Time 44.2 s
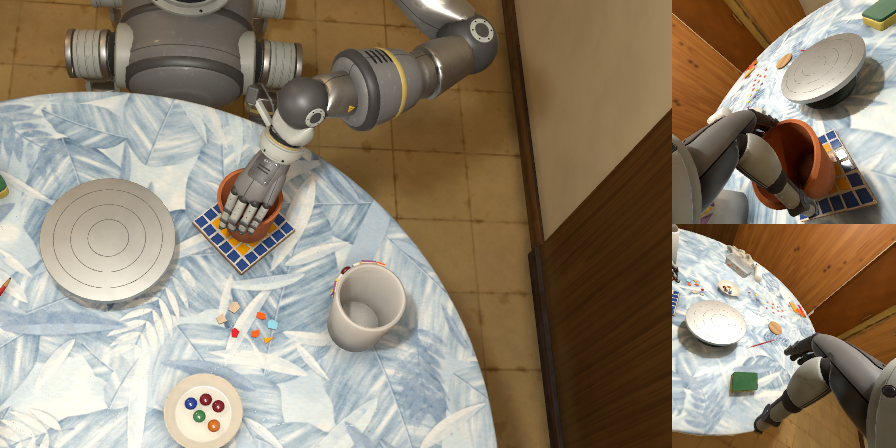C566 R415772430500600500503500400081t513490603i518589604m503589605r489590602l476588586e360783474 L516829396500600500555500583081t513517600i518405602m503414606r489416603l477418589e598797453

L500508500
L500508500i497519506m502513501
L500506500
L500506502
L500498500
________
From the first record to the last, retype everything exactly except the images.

Time 44.2 s
C566 R415772430500600500503500400081t513490603i518589604m503589605r489590602l476588586e360783474 L516829396500600500555500583081t513517600i518405602m503414606r489416603l477418589e598797453

L500508500
L500508500i497519506m502513501
L500506500
L500506502
L500498500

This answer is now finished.